面对如何在黑暗中进行机动的问题,工程师会考虑哪些解决方案?他想到的第一个方法可能是使用灯笼或者探照灯来制造光。萤火虫和一些鱼(通常在细菌的帮助下)具有制造自己的光的能力,但该过程似乎消耗大量能量。萤火虫用它们的灯光吸引伴侣。这不需要消耗过多的能量:在漆黑的夜晚,雌性可以相隔一定距离看到雄性微弱的光亮,因为她的眼睛直接暴露在光源本身下。但是,使用光来寻找自己的路径需要更多的能量,因为眼睛必须检测从场景各个部分反射回来的微弱的光线。因此,如果将光源用作前照灯来照亮路径,则它必须比用作信号时更亮才行。无论如何,无论原因是不是能源消耗,似乎除了一些奇怪的深海鱼,人类以外的任何动物都不会利用人造光来寻找路径。

自然段D

What else might the engineer think of? well, blind humans sometimes seem to have an uncanny sense of obstacles in their path. It has been given the name ‘facial vision’, because blind people have reported that it feels a bit like the sense of touch, on the face. One report tells of a totally blind boy who could ride his tricycle at good speed round the block near his home, using facial vision. Experiments showed that, in fact, facial vision is nothing to do with touch or the front of the face, although the sensation may be referred to the front of the face, like the referred pain in a phantom limb. The sensation of facial vision, it turns out, really goes in through the ears. Blind people, without even being aware of the fact, are actually using echoes of their own footsteps and of other sounds, to sense the presence of obstacles. Before this was discovered, engineers had already built instruments to exploit the principle, for example to measure the depth of the sea under a ship. After this technique had been invented, it was only a matter of time before weapons designers adapted it for the detection of submarines. Both sides in the Second world war relied heavily on these devices, under such codenames as Asdic (British) and Sonar (American), as well as Radar (American) or RDF (British), which uses radio echoes rather than sound echoes.

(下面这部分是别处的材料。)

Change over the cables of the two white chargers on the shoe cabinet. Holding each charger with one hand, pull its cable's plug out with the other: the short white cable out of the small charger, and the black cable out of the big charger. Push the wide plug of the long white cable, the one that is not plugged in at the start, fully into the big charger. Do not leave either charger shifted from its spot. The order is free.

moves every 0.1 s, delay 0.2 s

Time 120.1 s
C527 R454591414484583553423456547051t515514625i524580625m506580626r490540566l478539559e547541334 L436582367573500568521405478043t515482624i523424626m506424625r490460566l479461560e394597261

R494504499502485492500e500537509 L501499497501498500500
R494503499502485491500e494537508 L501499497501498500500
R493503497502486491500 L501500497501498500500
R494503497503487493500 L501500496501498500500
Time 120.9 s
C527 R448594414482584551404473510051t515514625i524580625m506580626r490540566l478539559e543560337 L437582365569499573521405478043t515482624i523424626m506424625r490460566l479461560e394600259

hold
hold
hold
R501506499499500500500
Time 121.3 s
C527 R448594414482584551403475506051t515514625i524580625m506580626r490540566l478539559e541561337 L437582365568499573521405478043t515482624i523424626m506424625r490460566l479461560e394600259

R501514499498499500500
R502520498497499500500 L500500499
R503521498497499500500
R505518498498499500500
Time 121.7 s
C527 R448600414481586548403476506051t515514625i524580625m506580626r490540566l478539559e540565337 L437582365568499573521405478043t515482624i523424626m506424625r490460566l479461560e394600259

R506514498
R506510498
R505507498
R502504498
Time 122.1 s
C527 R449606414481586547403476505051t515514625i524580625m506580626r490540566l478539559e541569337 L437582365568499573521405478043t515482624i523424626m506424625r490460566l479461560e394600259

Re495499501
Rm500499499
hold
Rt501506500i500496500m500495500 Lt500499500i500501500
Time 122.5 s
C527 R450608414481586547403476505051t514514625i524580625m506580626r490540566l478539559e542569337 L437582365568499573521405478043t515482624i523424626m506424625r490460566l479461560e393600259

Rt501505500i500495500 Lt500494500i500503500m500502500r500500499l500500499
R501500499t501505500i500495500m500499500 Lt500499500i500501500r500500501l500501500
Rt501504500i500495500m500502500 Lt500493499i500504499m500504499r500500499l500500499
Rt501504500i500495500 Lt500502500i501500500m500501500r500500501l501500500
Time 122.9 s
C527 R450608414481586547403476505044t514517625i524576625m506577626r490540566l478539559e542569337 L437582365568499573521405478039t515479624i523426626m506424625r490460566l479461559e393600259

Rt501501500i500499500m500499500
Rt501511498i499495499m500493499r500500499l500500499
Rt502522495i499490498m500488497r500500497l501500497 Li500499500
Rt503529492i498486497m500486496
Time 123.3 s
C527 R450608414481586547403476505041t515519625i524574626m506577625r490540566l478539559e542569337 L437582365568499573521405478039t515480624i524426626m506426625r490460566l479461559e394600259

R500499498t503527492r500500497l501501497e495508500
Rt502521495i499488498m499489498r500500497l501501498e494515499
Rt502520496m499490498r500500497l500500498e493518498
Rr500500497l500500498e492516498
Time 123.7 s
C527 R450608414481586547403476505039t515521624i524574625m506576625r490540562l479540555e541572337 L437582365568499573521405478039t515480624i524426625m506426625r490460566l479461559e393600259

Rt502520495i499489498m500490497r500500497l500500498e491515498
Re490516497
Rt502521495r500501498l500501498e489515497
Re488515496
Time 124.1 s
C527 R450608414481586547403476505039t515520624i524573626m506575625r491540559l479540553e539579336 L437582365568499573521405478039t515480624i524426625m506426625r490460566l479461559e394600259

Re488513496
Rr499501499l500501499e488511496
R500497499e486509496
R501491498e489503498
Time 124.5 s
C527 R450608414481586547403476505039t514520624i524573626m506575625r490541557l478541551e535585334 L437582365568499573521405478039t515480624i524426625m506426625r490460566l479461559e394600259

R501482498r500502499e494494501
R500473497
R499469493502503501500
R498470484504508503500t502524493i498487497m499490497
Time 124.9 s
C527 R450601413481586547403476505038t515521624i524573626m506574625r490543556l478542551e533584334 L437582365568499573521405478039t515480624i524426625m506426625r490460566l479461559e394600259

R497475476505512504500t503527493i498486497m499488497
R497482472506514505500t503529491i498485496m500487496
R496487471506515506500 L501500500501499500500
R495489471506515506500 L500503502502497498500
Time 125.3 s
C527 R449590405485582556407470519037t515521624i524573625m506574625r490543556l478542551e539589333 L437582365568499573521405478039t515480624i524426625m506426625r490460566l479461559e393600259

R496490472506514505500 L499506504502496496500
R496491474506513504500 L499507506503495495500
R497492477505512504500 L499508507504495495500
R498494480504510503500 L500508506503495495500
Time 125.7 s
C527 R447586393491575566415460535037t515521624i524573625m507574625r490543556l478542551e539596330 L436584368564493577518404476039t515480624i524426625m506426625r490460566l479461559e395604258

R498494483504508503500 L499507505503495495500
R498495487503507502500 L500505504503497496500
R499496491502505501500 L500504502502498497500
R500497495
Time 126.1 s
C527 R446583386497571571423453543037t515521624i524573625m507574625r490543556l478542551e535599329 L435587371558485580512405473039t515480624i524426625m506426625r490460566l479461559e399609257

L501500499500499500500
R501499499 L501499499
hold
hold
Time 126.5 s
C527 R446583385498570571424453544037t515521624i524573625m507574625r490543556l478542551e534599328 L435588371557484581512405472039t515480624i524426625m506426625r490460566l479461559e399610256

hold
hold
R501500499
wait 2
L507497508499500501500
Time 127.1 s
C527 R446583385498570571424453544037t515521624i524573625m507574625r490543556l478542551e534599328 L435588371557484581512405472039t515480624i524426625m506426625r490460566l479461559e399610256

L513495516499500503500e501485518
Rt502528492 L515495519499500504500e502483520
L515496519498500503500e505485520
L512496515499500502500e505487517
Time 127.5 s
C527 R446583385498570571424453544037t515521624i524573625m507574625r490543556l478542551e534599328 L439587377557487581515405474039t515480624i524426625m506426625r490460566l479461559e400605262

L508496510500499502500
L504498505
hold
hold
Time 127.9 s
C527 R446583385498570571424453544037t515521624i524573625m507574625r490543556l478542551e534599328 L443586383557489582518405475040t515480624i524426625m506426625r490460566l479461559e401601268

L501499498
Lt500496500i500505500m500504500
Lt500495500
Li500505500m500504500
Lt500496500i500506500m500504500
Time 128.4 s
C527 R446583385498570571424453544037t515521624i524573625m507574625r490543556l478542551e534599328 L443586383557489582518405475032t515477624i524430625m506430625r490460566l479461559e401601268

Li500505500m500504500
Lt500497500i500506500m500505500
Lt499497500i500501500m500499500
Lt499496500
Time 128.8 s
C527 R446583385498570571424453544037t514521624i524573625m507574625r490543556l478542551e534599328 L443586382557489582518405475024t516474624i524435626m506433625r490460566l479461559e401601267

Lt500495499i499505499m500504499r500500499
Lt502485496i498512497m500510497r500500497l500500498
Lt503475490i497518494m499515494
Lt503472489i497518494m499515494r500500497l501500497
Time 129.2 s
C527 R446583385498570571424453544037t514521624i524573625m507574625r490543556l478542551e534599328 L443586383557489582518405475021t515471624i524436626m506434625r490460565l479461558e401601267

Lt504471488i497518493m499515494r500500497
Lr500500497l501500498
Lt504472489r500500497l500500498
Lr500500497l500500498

工程师还会想到什么?好吧,盲人有时似乎在前进的道路上有种不可思议的障碍感。它之所以被称为“面部视觉”,是因为盲人报告说它有点像脸部的触摸感。一份报告讲述了一个完全失明的男孩,他可以利用面部视觉骑三轮车告诉绕过他家附近的街区。实验表明,实际上,面部视觉与触摸或脸前无关,尽管感觉可能来自脸的前面,就像幻肢中提到的疼痛一样。事实证明,面部视觉其实是通过耳朵感受到的。盲人甚至没有意识到这一事实。他们实际上是在利用自己脚步声和其他声音的回声来感知障碍物的存在。在发现这一点之前,工程师已经制造了利用该原理的仪器,例如,测量船下海的深度。在发明了这项技术之后,武器设计者将其改装用于探测潜艇只是一个时间问题。第二次世界大战中双方都严重依赖这些设备,其代号为Asdic(英国)和Sonar(美国),以及Radar(美国)或RDF(英国)。它们使用无线电回声而不是声音回声。

自然段E

The Sonar and Radar pioneers didn’t know it then, but all the world now knows that bats, or rather natural selection working on bats, had perfected the system tens of millions of years earlier, and their ‘radar’ achieves feats of detection and navigation that would strike an engineer dumb with admiration. It is technically incorrect to talk about bat ‘radar’, since they do not use radio waves. It is sonar. But the underlying mathematical theories of radar and sonar are very similar, and much of our scientific understanding of the details of what bats are doing has come from applying radar theory to them. The American zoologist Donald Griffin, who was largely responsible for the discovery of sonar in bats, coined the term ‘echolocation’ to cover both sonar and radar, whether used by animals or by human instruments.

声纳和雷达的先驱者当时还不知道,但是现在全世界都知道蝙蝠,或者说是自然选择的蝙蝠,已经在几千万年前完善了该系统。他们的“雷达”所实现的探测壮举和导航工作令工程师钦佩。谈论蝙蝠“雷达”在技术上是不正确的,因为它们不使用无线电波,而使用声波。但是雷达和声纳的基础数学理论非常相似,我们对蝙蝠行为细节的科学理解主要来自将雷达理论应用于它们。发现蝙蝠声纳的美国动物学家唐纳德·格里芬(Donald Griffin)创造了“回声定位”一词,以涵盖动物或人类使用的声纳和雷达。